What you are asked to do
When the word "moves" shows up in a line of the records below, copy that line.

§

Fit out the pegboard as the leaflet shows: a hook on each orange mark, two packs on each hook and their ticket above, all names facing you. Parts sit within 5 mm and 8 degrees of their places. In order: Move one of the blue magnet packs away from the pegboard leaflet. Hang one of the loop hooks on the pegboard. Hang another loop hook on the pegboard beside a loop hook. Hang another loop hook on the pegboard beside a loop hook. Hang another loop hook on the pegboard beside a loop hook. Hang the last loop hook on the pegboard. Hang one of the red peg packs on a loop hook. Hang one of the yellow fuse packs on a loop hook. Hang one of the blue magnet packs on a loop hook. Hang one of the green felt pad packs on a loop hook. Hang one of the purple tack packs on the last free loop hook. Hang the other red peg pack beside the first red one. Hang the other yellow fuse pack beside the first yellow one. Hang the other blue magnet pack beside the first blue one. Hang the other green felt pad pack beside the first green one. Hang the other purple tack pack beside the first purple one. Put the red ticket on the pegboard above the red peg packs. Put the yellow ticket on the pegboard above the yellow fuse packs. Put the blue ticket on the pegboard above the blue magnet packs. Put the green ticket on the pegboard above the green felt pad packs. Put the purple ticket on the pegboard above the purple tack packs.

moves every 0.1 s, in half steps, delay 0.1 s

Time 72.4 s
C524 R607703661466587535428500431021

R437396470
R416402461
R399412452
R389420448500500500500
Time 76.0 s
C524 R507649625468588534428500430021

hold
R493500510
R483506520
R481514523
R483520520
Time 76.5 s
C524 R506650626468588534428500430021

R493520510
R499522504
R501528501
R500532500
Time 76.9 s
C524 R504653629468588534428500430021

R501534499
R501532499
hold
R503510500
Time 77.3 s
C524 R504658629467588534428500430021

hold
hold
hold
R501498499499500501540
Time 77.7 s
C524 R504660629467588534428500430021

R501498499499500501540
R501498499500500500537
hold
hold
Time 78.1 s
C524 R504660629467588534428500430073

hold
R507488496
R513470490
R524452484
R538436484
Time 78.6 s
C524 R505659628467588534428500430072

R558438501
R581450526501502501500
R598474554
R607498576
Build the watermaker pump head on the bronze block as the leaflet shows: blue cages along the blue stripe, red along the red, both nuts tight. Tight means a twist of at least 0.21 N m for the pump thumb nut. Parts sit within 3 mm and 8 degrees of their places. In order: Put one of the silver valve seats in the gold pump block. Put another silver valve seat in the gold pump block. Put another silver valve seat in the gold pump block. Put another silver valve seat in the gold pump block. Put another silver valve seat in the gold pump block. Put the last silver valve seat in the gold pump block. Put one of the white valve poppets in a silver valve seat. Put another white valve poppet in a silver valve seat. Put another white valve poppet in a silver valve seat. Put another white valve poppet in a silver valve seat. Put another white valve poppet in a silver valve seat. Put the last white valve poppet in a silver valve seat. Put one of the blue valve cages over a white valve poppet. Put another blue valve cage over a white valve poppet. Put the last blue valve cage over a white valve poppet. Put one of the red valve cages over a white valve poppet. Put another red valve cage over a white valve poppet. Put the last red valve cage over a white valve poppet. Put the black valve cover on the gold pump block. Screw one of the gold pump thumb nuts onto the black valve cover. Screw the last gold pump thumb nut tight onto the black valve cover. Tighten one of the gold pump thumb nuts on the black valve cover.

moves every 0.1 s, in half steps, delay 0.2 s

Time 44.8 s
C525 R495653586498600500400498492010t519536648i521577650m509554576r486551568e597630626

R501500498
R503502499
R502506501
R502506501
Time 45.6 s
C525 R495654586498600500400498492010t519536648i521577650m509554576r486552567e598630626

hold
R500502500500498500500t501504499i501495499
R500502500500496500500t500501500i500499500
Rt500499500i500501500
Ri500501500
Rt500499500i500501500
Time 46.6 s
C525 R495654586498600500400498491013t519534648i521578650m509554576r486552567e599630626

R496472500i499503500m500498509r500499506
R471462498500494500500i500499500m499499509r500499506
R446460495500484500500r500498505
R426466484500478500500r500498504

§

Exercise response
moves every 0.1 s, in half steps, delay 0.1 s
moves every 0.1 s, in half steps, delay 0.2 s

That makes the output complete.